Marked for v1.12 as reminder to check these points before doing a release of 1.12.

MikeHolman commented 3 years ago

This code is verifying that any direct calls from JIT code are calling into either Chakra or the CRT. My initial guess is that the CRT dll you loaded has a different name than we are expecting (msvcrt.dll), as that is the most delicate part of this code. Is that something you can verify?

rcane commented 3 years ago

I don't do anything special with the CRT. And the debugger also shows that it loaded msvcrt.dll from "C:\Windows\System32" for my unit test. But since you mentioned msvcrt, I double checked our build script for chakra and I have to correct my initial statement about using the supplied solution as-is. I have actually changed the runtime from static to dll. Could this be a factor?

MikeHolman commented 3 years ago

That is definitely possible. Can you see what dll contains the address you are crashing on?

rcane commented 3 years ago

The failing address lies inside the vcruntime140.dll.

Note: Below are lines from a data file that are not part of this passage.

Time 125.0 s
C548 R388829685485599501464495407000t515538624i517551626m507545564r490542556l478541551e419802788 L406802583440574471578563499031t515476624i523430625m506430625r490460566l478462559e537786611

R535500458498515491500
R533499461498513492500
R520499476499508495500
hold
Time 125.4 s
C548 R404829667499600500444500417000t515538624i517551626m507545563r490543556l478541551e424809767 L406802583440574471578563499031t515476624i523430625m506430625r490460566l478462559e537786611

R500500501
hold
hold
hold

I also just tested with an unmodified version of chakra and I am embarrassed to say that the crash does not happen there. So I guess I owe you guys a beer now. ;-)

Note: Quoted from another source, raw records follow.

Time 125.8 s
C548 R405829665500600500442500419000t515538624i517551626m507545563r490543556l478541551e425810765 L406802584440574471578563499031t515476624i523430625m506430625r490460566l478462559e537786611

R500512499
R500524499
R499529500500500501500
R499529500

MikeHolman commented 3 years ago

Haha, don't worry about it! I think your config should be supported. As for a fix, I think changing ShiftAddr to only do the diff calculations if (JITManager::GetJITManager()->IsJITServer()) would be sufficient, as that is the only time an address actually needs to be adjusted.

rhuanjl commented 3 years ago

@MikeHolman thanks for the input on this - appreciated.

@rcane as the issue doesn't arise without your altered config I've removed the bug label; with your altered config disabling the ENABLE_OOP_NATIVE_CODEGEN flag should be fine - or you could put in the check MikeHolman's suggested before the conditions that fail to check at runtime instead of compile time.